Hablaron de lo divino y de lo humano, y procuró satisfacer el ego de ella, de la manera tan poco sutil que tan bien dominaba. Porque esa tarde estaba solo, sin ningún proyecto a la vista, y pensó que Amalia, ni guapa ni fea, ni joven ni mayor, ni lista ni tonta, podría ser una opción satisfactoria. Así que se lanzó al vacío, así, como le gustaba, sin paracaídas.

—Por cierto, me gustaría seguir esta conversación en un sitio más agradable. Conozco un Pub que está muy bien, oímos un poco de música y charlamos relajadamente. ¿Te parece?

—A mí se me ocurre otra idea mejor. Podríamos ir a tu casa…¡ Pero qué tonta soy! No sé si estás casado, si vives con otra persona, no sé nada de ti. Y no quiero que pienses mal de mí, es que no me gusta la música de los bares, tan ruidosa que no se puede charlar tranquilamente.

—¡Ja, ja, ja! No, no te preocupes. Vivo solo. Y, si tuviera pareja, soy fiel por naturaleza, nunca quedaría con otra, ni tan siquiera para charlar. ¿Qué tipo de música te gusta?

—Bueno, me gusta sobre todo la música clásica, no sé qué música te gusta a ti. ¿Tienes la quinta de Beethoven?

—Por supuesto. Me alegro de que te guste la música clásica.

Todavía no daba crédito. Era difícil que una chica tomara la iniciativa, así de golpe, sin tiempo de conocerse, poco más que de vista.

Salieron a la calle. Todavía era de día, pero la luz era más tenue, como correspondía a un frío día de febrero. Los árboles despoblados del Campo Grande, y la luz del atardecer que dialogaba con el brillo, igualmente suave, de las farolas. Todo invitaba a la melancolía.

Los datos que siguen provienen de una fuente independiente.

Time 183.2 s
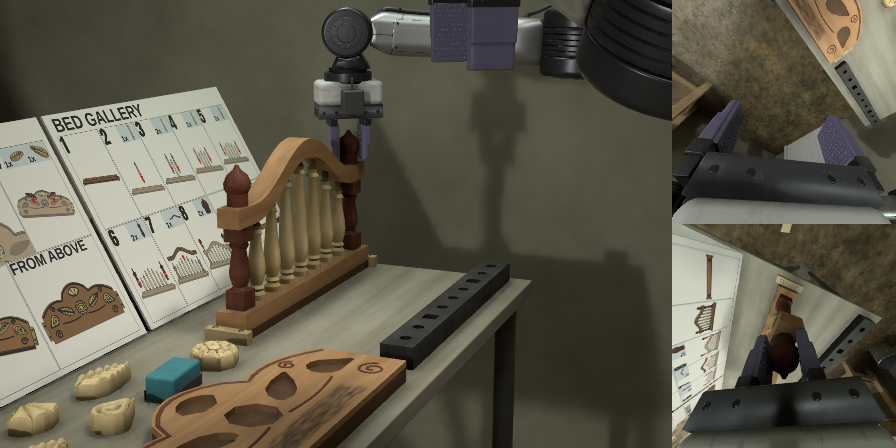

Llegaron a un portal de la calle Santiago y subieron al apartamento de Luis. No perdieron mucho el tiempo. Luis puso el disco. Se besaron y comenzaron a desnudarse. Ella, desnuda de cintura para abajo, le bajó los pantalones y le empujó al sofá. Se puso sobre él y le besó. El se dejaba hacer, sorprendido por la actividad frenética que desarrollaba Amalia. Tras el respaldo del sofá había una estantería con libros y adornos, entre los que destacaba una réplica de la estatua de la libertad sobre un pedestal de mármol. Amelia le tapó los ojos con la mano izquierda mientras le besaba en la boca, y con la otra mano cogió la estatua y le golpeó en la sien con todas sus fuerzas. No hizo falta un segundo golpe. La quinta sinfonía llamaba al destino con sus potentes golpes de timbal.